Generic drugs are cheaper copies of brand-name drugs that have exactly the same dosage, intended use, effects, side effects, route of administration, risks, safety, and strength as the original drug. In other words, their pharmacological effects are exactly the same as those of their brand-name counterparts. For e.g. Metformin and Metoprolol are the generic versions of Glucophage and Lopressor respectively.

The generic vs brand name issue has been a hot topic in the Indian medical community ever since
Mr. Amir Khan raised this sensitive issue in his "Satyameva Jayate".

Big pharmaceutical companies spend hundreds of millions of dollars to bring a new drug brand to market. They protect that drug brand with a Patent that prevents anyone else from selling the active ingredient for a certain period of time. Eventually that patent expires — allowing another company to make another pill, a generic, with the same active ingredient. That's when the game changes.

Generic drugs can be legally produced for drugs where: 1) the patent has expired, 2) in countries where a patent(s) is/are not in force.

The expiration of a patent removes the monopoly of the patent holder on drug sales licensing.
Patent lifetime differs from country to country, and typically there is no way to renew a patent after it expires.

So, to counter this, the big Pharma players have devised new strategies.

Companies can get a fresh patent for an already patented drug by altering its formula or changing its dosage. The companies contend that even minor improvements in medicines — changing a pill dosage to once a day instead of twice a day — can have a significant impact on patient wellness. But critics say a majority of drug patents given in the United States are for tiny changes that often provide patients few meaningful benefits but allow drug companies to continue charging high prices for years beyond the original patent life.

They point to AstraZeneca, for example, which extended for years its franchise around the huge-selling heartburn pill Prilosec by slightly altering the chemical structure and renaming the medicine Nexium.

Passed under international pressure, India’s 2005 patent law for the first time allowed for patents on medicines, but only for drugs discovered after 1995.

The controversy now begins.

Many people become concerned because generic drugs are often substantially cheaper than the brand-name versions. They wonder if the quality and effectiveness have been compromised to make the less expensive products. The FDA (U.S. Food and Drug Administration) requires that generic drugs be as safe and effective as brand-name drugs.

Actually, generic drugs are cheaper only because the manufacturers have not had the expenses of developing and marketing a new drug.

Generic and brand-name drugs are supposed to be “bioequivalent” — in other words, they’re supposed to get the same key substance into the human body at roughly the same blood concentration level. But, the “Most regulatory bodies require bioequivalence parameters to fall within a 25% window, meaning that one generic version could conceivably have 80% bioequivalence to the reference product, whereas another could have 125% bioequivalence.” Thus, in some cases, the generic might not have the same effect as the brand-name drug.

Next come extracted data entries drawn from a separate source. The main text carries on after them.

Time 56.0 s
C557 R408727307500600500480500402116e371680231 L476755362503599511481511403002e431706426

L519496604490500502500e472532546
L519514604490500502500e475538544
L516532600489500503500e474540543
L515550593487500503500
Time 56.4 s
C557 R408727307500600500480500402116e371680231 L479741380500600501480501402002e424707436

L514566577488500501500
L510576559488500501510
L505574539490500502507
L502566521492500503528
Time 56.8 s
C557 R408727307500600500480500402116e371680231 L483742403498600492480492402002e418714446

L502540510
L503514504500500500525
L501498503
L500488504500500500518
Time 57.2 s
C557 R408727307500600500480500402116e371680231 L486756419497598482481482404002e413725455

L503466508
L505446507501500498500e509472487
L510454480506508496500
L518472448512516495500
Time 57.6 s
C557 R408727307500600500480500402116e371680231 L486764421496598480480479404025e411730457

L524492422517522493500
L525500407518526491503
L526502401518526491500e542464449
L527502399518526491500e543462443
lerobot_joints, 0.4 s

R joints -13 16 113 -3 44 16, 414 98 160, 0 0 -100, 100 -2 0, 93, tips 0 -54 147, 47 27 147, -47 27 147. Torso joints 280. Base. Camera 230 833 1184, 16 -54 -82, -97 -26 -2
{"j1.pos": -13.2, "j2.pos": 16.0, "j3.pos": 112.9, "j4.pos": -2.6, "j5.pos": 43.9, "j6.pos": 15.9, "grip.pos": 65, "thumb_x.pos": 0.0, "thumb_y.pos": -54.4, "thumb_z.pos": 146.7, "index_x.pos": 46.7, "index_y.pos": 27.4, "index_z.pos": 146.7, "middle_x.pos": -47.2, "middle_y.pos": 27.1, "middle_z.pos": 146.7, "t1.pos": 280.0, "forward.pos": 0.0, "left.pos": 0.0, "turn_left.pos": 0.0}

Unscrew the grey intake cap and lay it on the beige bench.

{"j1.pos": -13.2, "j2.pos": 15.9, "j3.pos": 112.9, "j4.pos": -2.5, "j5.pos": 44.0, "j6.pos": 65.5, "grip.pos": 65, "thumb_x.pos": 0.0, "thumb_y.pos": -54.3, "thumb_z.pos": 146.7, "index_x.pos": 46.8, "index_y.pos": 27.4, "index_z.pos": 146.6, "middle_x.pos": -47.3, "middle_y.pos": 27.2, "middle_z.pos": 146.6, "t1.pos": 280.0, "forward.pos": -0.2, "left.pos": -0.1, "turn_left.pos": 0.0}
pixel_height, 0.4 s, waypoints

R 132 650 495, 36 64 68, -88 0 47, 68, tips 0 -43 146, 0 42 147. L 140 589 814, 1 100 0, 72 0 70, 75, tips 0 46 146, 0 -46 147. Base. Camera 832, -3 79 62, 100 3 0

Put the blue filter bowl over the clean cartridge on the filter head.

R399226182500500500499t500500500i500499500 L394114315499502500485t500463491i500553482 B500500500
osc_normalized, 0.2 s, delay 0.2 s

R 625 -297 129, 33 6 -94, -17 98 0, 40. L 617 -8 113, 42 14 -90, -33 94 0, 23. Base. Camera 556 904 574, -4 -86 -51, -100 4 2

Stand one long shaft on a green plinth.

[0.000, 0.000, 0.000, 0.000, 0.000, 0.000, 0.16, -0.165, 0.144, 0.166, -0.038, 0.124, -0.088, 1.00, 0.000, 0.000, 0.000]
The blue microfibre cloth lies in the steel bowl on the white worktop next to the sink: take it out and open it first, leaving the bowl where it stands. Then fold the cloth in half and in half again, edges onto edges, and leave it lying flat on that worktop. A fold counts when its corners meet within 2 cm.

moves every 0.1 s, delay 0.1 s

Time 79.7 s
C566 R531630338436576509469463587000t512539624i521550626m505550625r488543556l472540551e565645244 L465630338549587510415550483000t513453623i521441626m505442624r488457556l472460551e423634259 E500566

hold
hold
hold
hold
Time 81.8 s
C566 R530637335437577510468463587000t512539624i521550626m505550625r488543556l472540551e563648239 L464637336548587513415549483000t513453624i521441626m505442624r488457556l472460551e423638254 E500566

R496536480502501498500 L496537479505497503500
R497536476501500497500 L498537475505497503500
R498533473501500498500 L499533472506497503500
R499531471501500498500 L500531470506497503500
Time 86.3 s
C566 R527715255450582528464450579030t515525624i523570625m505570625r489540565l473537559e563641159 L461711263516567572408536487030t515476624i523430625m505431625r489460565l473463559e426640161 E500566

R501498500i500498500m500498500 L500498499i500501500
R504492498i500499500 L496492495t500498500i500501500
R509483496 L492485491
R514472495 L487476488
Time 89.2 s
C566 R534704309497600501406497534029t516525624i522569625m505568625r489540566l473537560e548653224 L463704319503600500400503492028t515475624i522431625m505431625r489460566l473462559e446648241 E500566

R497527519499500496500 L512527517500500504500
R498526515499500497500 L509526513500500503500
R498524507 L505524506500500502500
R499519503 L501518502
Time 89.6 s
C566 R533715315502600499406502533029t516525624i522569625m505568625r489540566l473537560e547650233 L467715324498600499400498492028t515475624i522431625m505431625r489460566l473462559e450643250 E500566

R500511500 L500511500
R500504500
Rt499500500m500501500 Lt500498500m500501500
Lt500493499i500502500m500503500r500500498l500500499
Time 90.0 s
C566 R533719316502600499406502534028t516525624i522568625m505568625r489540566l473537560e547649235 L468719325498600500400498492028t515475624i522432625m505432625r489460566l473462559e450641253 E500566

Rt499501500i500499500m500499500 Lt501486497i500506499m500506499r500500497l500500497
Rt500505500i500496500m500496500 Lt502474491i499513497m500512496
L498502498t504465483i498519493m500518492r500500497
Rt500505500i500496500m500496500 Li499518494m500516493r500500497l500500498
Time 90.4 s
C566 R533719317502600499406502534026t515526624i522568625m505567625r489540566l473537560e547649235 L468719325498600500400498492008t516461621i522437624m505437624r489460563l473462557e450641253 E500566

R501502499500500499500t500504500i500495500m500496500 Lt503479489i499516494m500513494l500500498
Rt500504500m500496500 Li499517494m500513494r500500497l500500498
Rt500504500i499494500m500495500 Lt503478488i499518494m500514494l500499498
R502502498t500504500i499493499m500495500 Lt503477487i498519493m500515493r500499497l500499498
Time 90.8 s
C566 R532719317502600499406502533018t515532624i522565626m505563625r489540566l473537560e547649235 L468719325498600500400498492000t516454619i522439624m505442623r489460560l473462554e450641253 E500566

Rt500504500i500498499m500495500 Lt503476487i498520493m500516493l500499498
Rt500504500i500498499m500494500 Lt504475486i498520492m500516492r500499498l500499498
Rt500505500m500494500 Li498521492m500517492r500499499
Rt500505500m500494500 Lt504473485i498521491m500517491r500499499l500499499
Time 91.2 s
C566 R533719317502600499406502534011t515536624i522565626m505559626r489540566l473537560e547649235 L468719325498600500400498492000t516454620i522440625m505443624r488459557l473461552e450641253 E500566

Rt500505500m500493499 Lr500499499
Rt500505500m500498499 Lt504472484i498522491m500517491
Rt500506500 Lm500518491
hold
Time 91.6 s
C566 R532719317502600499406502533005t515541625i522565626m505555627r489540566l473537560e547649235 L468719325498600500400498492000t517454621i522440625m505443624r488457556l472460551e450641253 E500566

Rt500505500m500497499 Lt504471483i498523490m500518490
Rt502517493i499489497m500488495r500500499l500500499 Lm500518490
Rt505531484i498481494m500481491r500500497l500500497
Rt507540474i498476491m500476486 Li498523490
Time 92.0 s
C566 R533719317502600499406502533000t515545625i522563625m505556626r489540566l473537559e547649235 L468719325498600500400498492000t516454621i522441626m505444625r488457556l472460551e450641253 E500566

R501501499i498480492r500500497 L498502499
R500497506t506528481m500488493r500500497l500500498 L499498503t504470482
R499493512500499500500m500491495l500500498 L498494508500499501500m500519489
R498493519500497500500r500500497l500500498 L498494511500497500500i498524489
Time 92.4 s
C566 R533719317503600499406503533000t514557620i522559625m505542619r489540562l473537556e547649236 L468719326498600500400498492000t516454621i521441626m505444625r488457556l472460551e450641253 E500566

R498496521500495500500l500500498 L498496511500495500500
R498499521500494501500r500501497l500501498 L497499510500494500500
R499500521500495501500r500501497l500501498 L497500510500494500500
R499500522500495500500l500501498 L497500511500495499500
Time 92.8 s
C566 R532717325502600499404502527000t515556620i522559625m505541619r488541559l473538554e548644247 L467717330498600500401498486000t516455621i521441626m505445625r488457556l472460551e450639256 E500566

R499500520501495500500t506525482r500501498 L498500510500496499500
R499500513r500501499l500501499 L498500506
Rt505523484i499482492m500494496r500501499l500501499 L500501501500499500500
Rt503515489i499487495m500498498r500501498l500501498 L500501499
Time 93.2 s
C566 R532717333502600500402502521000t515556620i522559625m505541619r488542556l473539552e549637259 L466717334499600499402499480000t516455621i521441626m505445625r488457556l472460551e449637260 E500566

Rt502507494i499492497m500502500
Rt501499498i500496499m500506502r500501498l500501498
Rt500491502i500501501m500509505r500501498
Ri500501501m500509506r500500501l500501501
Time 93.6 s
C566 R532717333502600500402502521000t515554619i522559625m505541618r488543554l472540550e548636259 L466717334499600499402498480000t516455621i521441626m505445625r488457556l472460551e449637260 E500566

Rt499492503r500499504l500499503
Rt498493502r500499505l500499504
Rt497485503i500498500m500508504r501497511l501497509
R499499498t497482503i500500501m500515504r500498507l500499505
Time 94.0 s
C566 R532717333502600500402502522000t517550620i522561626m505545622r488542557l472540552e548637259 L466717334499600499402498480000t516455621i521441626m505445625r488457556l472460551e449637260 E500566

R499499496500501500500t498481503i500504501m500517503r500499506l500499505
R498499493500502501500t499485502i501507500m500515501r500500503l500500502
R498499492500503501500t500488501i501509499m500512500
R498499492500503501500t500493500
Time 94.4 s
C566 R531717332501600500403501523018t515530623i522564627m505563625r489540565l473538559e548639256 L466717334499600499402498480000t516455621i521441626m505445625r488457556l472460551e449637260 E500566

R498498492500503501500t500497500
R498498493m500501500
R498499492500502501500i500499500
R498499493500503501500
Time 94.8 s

When multiple companies begin producing and selling a drug, the competition among them can drive the price down even further.
Thus, the generic versions significantly bring down the cost of therapy which is a real boon to patients in the developing countries where the health insurance infrastructure is practically nonexistent.

However, this significant reduction in cost of drugs can drastically cut the profits of the branded ones which could prove a deterrent to future research and analysis.

The debate over global drug pricing is one of the most contentious issues between developed countries and the developing world. While poorer nations maintain they have a moral obligation to make cheaper, generic drugs available to their populations — by limiting patents in some cases — the brand name pharmaceutical companies contend the profits they reap are essential to their ability to develop and manufacture innovative medicine.